Specifically, it offers analysis options such as statistics on RMA operation duration and upper bounds of data transfers, statistics on fence execution duration, on fence arrival across ranks, statistics on total time spent in various MPI RMA calls, etc. Furthermore, it tracks data transfers and provides statistics about data transfer volumes.

⚠️ Notice that currently, epochs are assumed to be based on fence synchronization (MPI_Win_fence()).

foRMA is agnostic of the source code or the executable that was used to produce traces. Instead, it processes the trace files of a given execution in order to come up with data required for a profile. Hence, foRMA does not "know" what the epoch was used for in the traced application.

The RMA operations tracked and profiled by foRMA are currently:

MPI_Win_create
MPI_Win_free
MPI_Win_fence
MPI_Get
MPI_Put
MPI_Accumulate

In its current implementation, foRMA consists of Python 3 scripting for parsing SST Dumpi trace files and extracting information regarding MPI RMA operations from them. To do so, it takes advantage of the pydumpi module, which provides Python bindings for the SST Dumpi library.

Pre-requisites

Apart from an up-to-date Python 3, foRMA relies on the following (fast-forward to Getting Started section for installation details.)

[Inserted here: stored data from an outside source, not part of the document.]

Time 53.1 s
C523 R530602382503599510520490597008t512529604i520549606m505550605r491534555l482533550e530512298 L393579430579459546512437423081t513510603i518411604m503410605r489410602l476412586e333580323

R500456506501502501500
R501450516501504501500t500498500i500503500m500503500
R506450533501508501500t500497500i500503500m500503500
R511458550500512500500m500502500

SST Dumpi: Part of the popular SST simulator (http://sst-simulator.org/). Specifically, Dumpi is a library for instrumenting MPI calls so that they produce (referred to as the dumpi tool) or replay (referred to as the undumpi tool) a trace of the execution of an MPI program. The library is distributed under an open source license and can be downloaded from GitHub.
Pydumpi: A Python module which provides bindings for the SST dumpi trace library. Is is available at PyPi and can be installed through pip3. Its source code is also available at http://github.com/justacid/pydumpi.

Getting Started

In order to run a timing analysis on the execution of an MPI program using the tool, the following steps need to be performed:

Step 0: Installation pre-requisites.

If you have SST Dumpi and Pydumpi installed in your system, you may skip to Step 1.

To install SST Dumpi

Download SST Dumpi from GitHub.
Once downloaded, change into the Dumpi directory and initialize the build system.

$ ./bootstrap.sh

To build Dumpi, specify the preferred MPI compiler.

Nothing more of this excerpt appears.